In addition to the use of AV accident data, some studies have been conducted using traffic simulations. To assess real-time collision risk in a mixed traffic environment, Lu et al. proposed the kernel logistic regression (KLR) model to evaluate the crash risk in real-time [20]. Guériau and Dusparic conducted a comprehensive study using SUMO to assess the impact of CAVs on the efficiency and safety of three types of networks (urban, national, motorway), and the results revealed that conflicts improved with increasing CAV penetration rates [21]. The same conclusion was reached in another study. Arvin et al. employed SUMO to evaluate the safety of CAVs in mixed traffic at intersections. The results indicated that increasing the market penetration rate of CAVs reduced the number of conflicts, and optimal road safety could be achieved when the market penetration was 40%. In addition, VISSIM software was used to simulate the traffic operation of CAVs [22]. Papadoulis et al. developed a decision-making algorithm in VISSIM software and used a surrogate safety assessment model (SSAM) to analyze safety. The study revealed that traffic conflicts decreased as the penetration rate of CAVs increased, which was consistent with the conclusions of other studies [23].
Previous studies have generally focused on various contributing factors affecting the collision types and severity levels of AV-involved crashes based on real accident data and simulation data. The subjective risk perceptions of various traffic participants in mixed traffic environments and the potential risk impact of traffic operation have been largely overlooked. Moreover, the accident data used for the analysis were all from accident reports in California, ignoring discrepancies between different countries. To address the above limitations, this study investigates safety risks in mixed traffic environments from multiple dimensions. More specifically, this study employed the AV crash report in California due to the open database and available and enlarged variables related to roadway features by Google Street View. Moreover, this study investigated abnormal driving behavior data of AVs instead of accident data in China to explore the differences in accident risk between China and the United States. In addition to objective data, this study also analyzes the subjective risk perceptions of road users when they interact with AVs. The results of this study have the potential to provide comprehensive insight for improving mixed road traffic safety and promoting the development of AV industries.
3 Data preparation
3.1 Crash reports involving AVs
With the implementation of California Senate Bill 1298, the Department of Motor Vehicles (DMV) required that crash reports involving AVs be submitted within 10 business days of the crash occurrence [15]. The database is open to the public and available; hence, this study used a total of 290 AV-involved crashes between January 2019 and August 2022.

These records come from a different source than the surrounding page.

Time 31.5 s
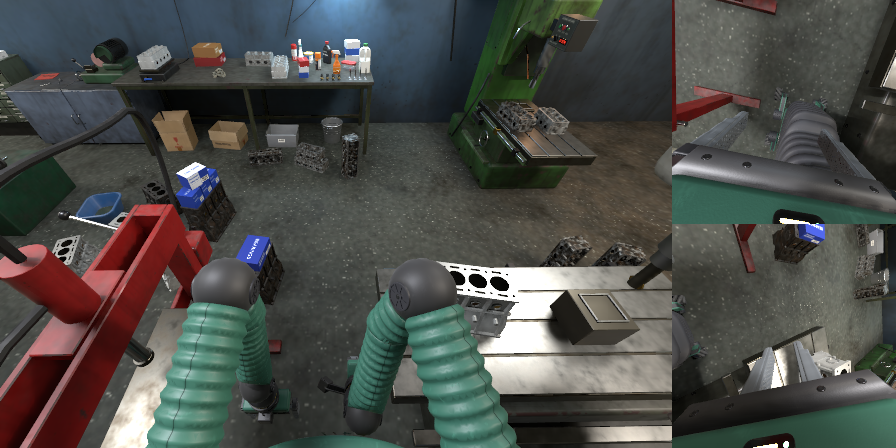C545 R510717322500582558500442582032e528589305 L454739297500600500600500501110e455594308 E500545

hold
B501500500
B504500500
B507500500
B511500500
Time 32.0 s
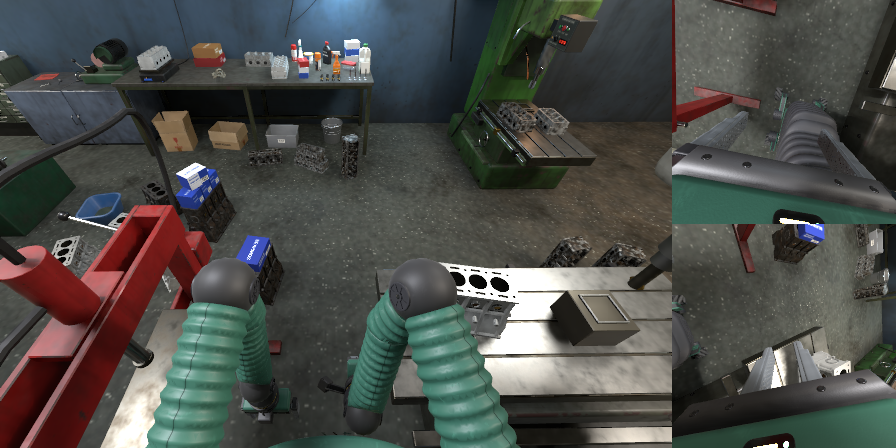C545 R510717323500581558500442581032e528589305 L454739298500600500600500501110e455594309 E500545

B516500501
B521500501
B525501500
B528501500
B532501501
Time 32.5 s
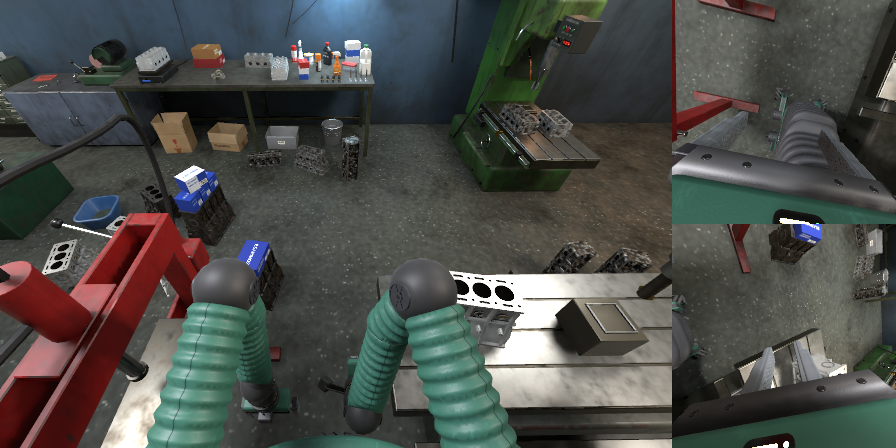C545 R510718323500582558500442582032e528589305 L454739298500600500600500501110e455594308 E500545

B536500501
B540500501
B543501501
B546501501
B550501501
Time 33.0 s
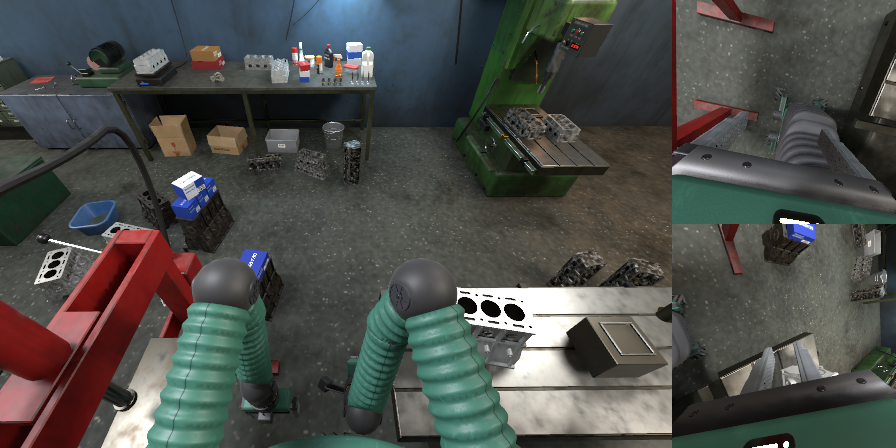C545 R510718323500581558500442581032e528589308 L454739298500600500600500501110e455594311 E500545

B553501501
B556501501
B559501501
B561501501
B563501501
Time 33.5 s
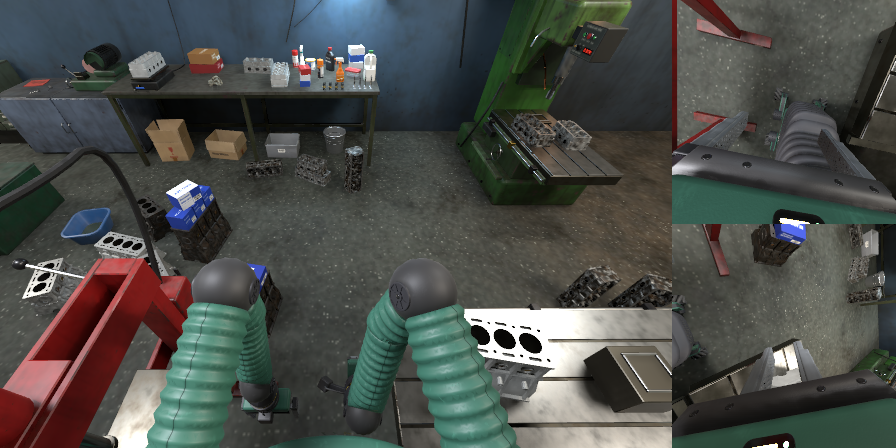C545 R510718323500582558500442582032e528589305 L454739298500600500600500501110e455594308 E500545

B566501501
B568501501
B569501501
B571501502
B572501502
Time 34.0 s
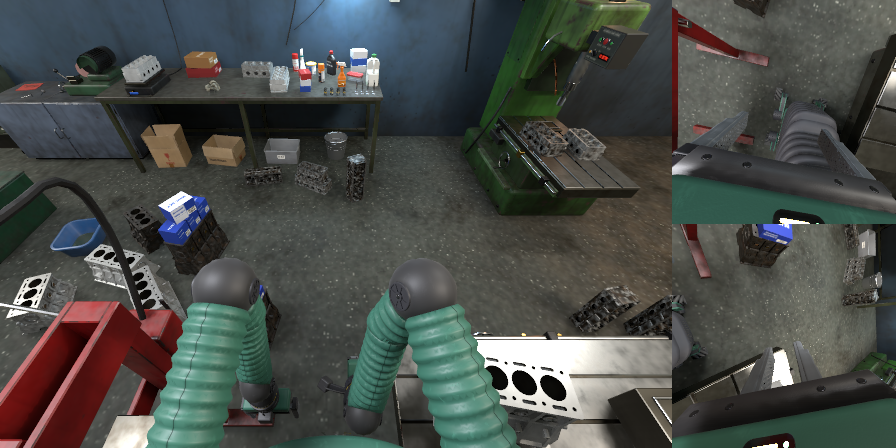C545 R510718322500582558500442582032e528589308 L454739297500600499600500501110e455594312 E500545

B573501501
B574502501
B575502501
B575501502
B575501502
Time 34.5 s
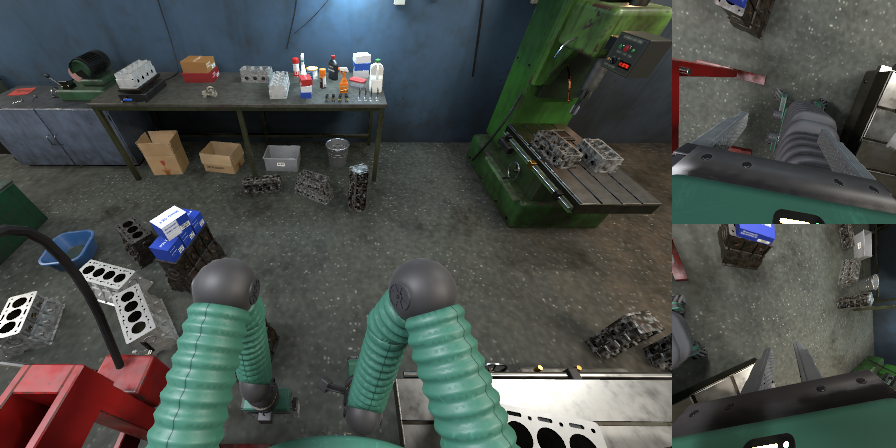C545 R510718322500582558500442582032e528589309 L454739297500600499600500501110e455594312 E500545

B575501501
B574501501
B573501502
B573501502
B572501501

The information extracted from the crash reports includes crash severity, type of collision, driving mode of the autonomous vehicles, vehicle movement preceding collision, crash time, crash site, lighting, roadway conditions, roadway surface and weather. In addition, the detailed road infrastructure data for each crash were collected from Google Street View, including the type of road, slope, traffic control type, number of lanes and dividing medians.
The accidents are divided into two categories according to their severity: no damage accidents (31) and damage accidents (259). Seventeen variables were collected as independent variables from the vehicle motion state, environment and road features. Their descriptions are detailed in Table 1.

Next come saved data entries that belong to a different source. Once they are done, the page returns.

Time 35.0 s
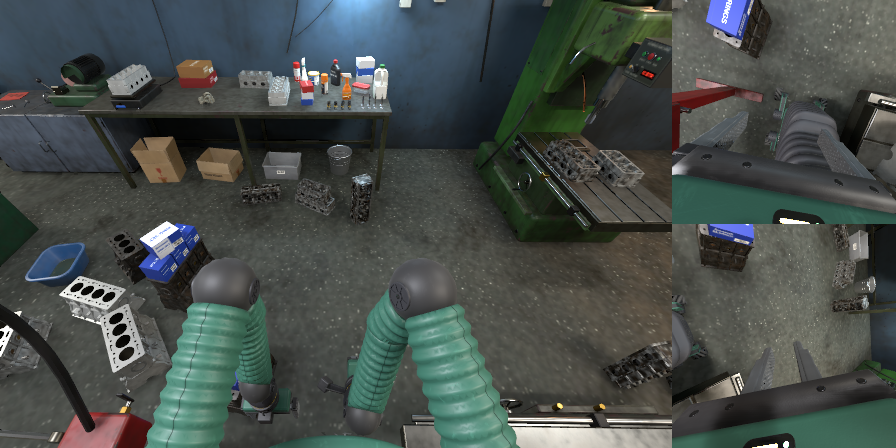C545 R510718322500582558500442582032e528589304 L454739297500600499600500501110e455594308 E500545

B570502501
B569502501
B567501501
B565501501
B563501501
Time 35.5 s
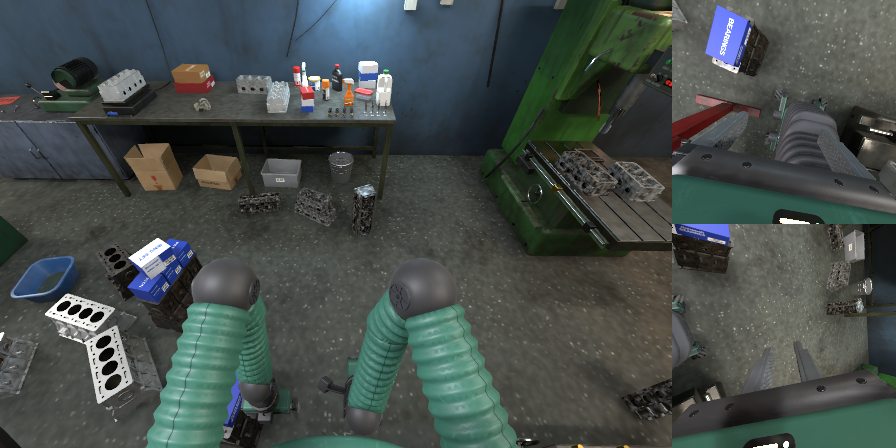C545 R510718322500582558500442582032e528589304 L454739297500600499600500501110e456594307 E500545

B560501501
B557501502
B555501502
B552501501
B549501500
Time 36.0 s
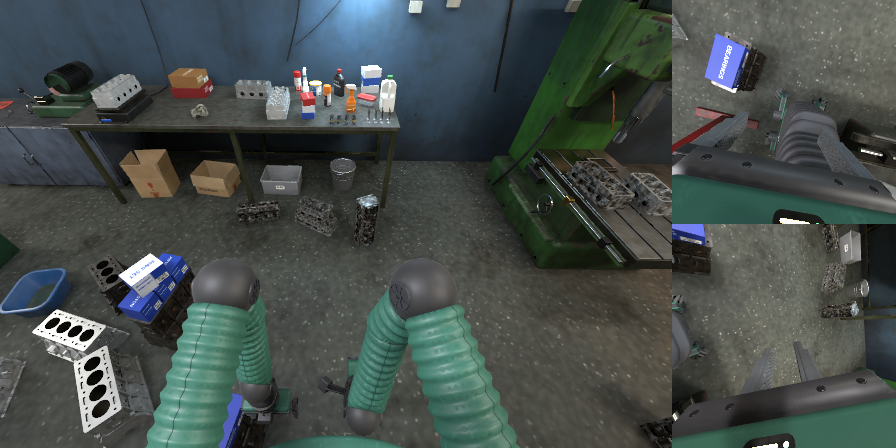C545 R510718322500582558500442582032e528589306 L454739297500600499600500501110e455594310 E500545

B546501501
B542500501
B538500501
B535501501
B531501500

3.2 Survey of the abnormal driving behaviors of AVs
Since there is currently no open AV accident database in China, this study uses traffic conflicts to replace accidents for safety risk analysis. The research team investigated the abnormal driving behavior of AVs in the face of traffic conflicts. The observers rode driverless taxis and recorded abnormal behaviors such as braking and automatic vehicle disengagement through the “2bulu” app. The “2bulu” app is a mobile application that records outdoor travel trajectories. The survey area is the Wuhan Economic and Technological Development Zone, where the commercialization of driverless taxis was implemented. The survey lasted for 2 weeks, including off-peak hours, peak hours, weekdays, weekends, and both day and night. The data collected by observers include the type, location, time and cause of abnormal behavior. Additionally, the research team collected roadway information for each abnormal behavior from Baidu Maps, including the lane number and traffic control type, divided the data into medians and recorded the reasons for the occurrence of abnormal behavior. In total, 452 data points were collected, including 367 for emergency braking and 85 for disengagement.
The survey revealed that the abnormal driving behavior of automatic vehicles was caused mainly by factors such as insufficient space with the vehicle ahead or the vehicles in adjacent lanes, conflicts with pedestrians and cyclists, the threat of rushed vehicles and traffic congestion (Fig. 1).

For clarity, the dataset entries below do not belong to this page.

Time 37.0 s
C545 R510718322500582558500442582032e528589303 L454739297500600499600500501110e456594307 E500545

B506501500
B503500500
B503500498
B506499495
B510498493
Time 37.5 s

As disengagement was caused mainly by traffic congestion, this study discussed only the factors contributing to emergency braking. The data are divided into three categories according to the reasons for braking: avoiding unsafe space with other vehicles, avoiding conflicts with pedestrians and cyclists, and avoiding the threat of rushed vehicles. Ten variables were collected as independent variables, as shown in Table 2.
3.3 Questionnaire on the traffic behavior of traffic participants
To examine the subjective risk perceptions of road users when they interact with AVs, a survey questionnaire was designed to gather information from traffic participants regarding their attitudes toward automatic vehicles and their traffic behaviors in different interaction scenarios. The questionnaire was distributed in September 2023, and the submission of the completed questionnaire was considered to have provided informed consent. The survey for driverless taxi test operators focused exclusively on scenarios of active takeover and periods of driving fatigue. For drivers, pedestrians and cyclists, the questionnaire was designed in two parts based on the Driver Behavior Questionnaire (DBQ) [24]. The first part covered personal information, including their usual travel mode, age, gender, education, driving age, trust in automatic vehicles, and involvement in traffic accidents over the past three years. The second part addressed behavioral choices in some typical conflict scenarios involving automatic vehicles. Table 3 presents one of the questions about the conflict scenarios for pedestrians and cyclists asked in the survey.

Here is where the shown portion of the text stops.